The default tRNAscan-SE output, either from running tRNAscan-SE (Lowe and Eddy 1997) locally or retrieving the output from the gtRNADb (Chan and Lowe 2016), consist of a formatted text document containing individual text blocks per tRNA delimited by an empty line.
library(tRNAscanImport)
yeast_file <- system.file("extdata",
file = "yeast.tRNAscan",
package = "tRNAscanImport")
# output for sacCer3
# Before
readLines(con = yeast_file, n = 7L)
## [1] "chrI.trna1 (139152-139254)\tLength: 103 bp"
## [2] "Type: Pro\tAnticodon: TGG at 33-35 (139184-139186)\tScore: 62.1"
## [3] "Possible intron: 37-67 (139188-139218)"
## [4] "HMM Sc=37.90\tSec struct Sc=24.20"
## [5] " * | * | * | * | * | * | * | * | * | * | "

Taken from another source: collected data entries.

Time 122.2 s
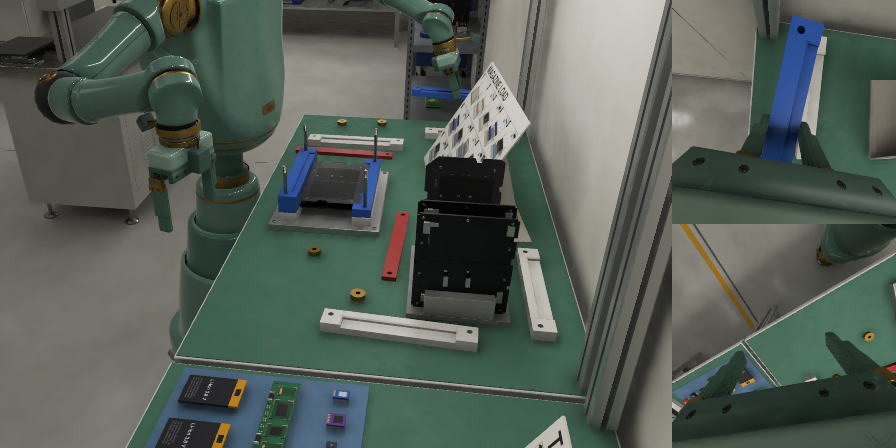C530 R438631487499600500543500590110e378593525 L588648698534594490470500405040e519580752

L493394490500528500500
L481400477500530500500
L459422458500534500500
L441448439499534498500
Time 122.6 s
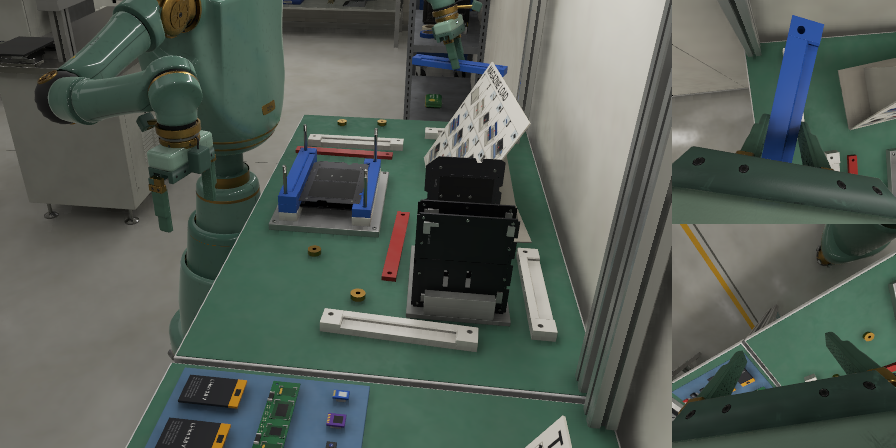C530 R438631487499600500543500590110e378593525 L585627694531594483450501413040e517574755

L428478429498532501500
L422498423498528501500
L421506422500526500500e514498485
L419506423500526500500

## [6] "Seq: GGGCGTGTGGTCTAGTGGTATGATTCTCGCTTTGGGcgacttcctgattaaacaggaagacaaagcaTGCGAGAGGcCCTGGGTTCAATTCCCAGCTCGCCCC"
## [7] "Str: >>>>>.>..>>>.........<<<.>>>>>......................................<<<<<.....>>>>>.......<<<<<<.<<<<<."
GRanges
To access the information in a BioC context the import as a GRanges
object comes to mind. import.tRNAscanAsGRanges()
performs
this task by evaluating each text block using regular expressions.

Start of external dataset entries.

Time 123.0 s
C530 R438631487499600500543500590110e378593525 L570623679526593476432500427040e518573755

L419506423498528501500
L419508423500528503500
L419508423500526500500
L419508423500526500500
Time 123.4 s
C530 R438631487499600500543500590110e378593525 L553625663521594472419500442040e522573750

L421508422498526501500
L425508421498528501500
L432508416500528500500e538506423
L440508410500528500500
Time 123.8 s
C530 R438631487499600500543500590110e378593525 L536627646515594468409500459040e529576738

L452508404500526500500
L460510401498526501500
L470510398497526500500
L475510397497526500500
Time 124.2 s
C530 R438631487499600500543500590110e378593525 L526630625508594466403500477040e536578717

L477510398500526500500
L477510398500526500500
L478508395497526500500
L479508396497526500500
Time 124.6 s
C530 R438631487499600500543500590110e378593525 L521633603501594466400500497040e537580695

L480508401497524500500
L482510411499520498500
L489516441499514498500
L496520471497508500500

## GRanges object with 2 ranges and 18 metadata columns:
## seqnames ranges strand | no tRNA_length tRNA_type
## <Rle> <IRanges> <Rle> | <integer> <integer> <character>
## [1] chrI 139152-139254 + | 1 72 Pro
## [2] chrI 166267-166339 + | 2 73 Ala
## tRNA_anticodon tRNA_anticodon.start tRNA_anticodon.end tRNAscan_score
## <character> <integer> <integer> <numeric>
## [1] TGG 33 35 62.1
## [2] TGC 34 36 76.0
## tRNA_seq tRNA_str tRNA_CCA.end
## <DNAStringSet> <DotBracketStringSet> <logical>
## [1] GGGCGTGTGG...AGCTCGCCCC <<<<<.<..<...>>>.>>>>>. FALSE
## [2] GGGCACATGG...GTTGCGTCCA <<<<.<<..<...>>>>.>>>>. FALSE
## tRNAscan_potential.pseudogene tRNAscan_intron.start tRNAscan_intron.end
## <logical> <integer> <integer>
## [1] FALSE 139188 139218
## [2] FALSE <NA> <NA>
## tRNAscan_intron.locstart tRNAscan_intron.locend tRNAscan_hmm.score
## <integer> <integer> <numeric>
## [1] 37 67 37.9
## [2] <NA> <NA> 53.4
## tRNAscan_sec.str.score tRNAscan_infernal
## <numeric> <numeric>
## [1] 24.2 NA
## [2] 22.6 NA
## -------
## seqinfo: 17 sequences from an unspecified genome; no seqlengths
## [1] TRUE
The result can be used directly in R or saved as gff3/fasta file for further use, including processing the sequences for HTS read mapping or statistical analysis on tRNA content of the analyzed genome.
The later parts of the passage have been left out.